2 Responses to “Sport Authority”

  1. Julie Yamamoto Says:

    Ah, sister, you’re on to me. You figured out that this poem wasn’t just about Daniel! You should have been an English major.

  2. LAT Says:

    Not so easy being a “grown up” with authority and responsibilities! It all would seem so easy if you know the game and can blow a whistle. No matter how much you have learned and know you know of the game, there will always be those that think they know the game better and will turn on you just because they think they can. No, not so easy to be the one of authority and see the other side of where you have spent your life — staying inbounds and doing what you are told. Too late! You can’t turn back and be the child who plays for love of the game. You can only go forward and become what you are meant to become knowing that there will always be critics. Do what you do, hold your head up high, know that you will make mistakes, but don’t let anyone tell you you are no good. Those people are not only wrong in how they express their opinions, but they are the ones that are no good (at least in being a coach, parent, support for “their” team) for they are out of bounds, not you.
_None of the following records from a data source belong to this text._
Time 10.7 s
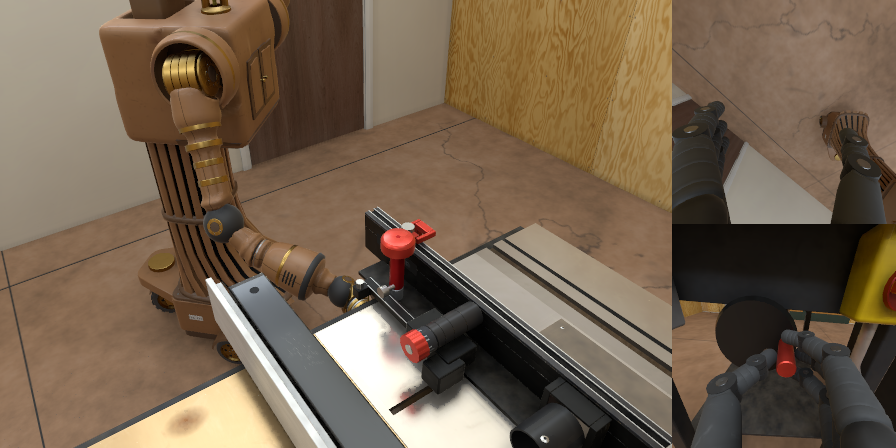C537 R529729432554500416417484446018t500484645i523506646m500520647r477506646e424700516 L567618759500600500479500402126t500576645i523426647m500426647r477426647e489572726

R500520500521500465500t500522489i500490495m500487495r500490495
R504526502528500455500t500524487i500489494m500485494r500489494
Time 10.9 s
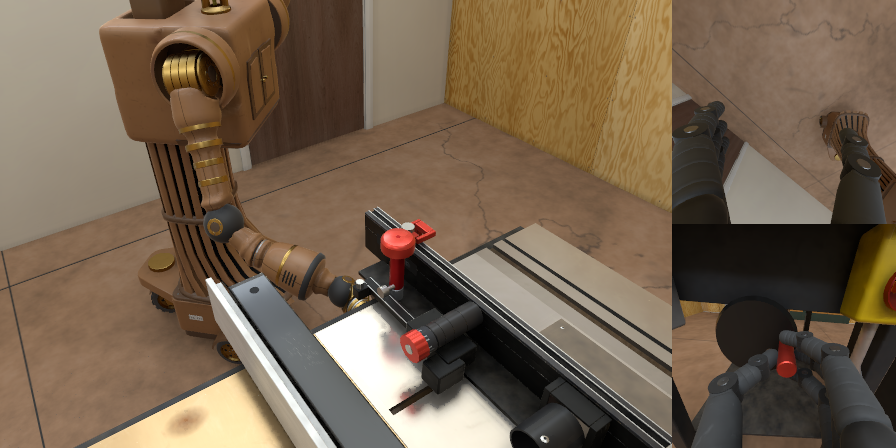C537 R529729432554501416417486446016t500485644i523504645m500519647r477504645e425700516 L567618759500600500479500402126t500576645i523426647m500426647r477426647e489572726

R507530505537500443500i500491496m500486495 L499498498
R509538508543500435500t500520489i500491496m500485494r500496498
You are now the authority with responsibility to respect the game, the rules, the players, the teams, the coaches and, yes, the fans. But give yourself the respect for yourself and the job you do; that is equally important. As tough as a job that it can sometimes be, don’t let others steal your love of the game, and always remember there life experiences here to be learned. It is not just about the game. Such is life.

    Best of luck to Daniel. He will find his way and be just great!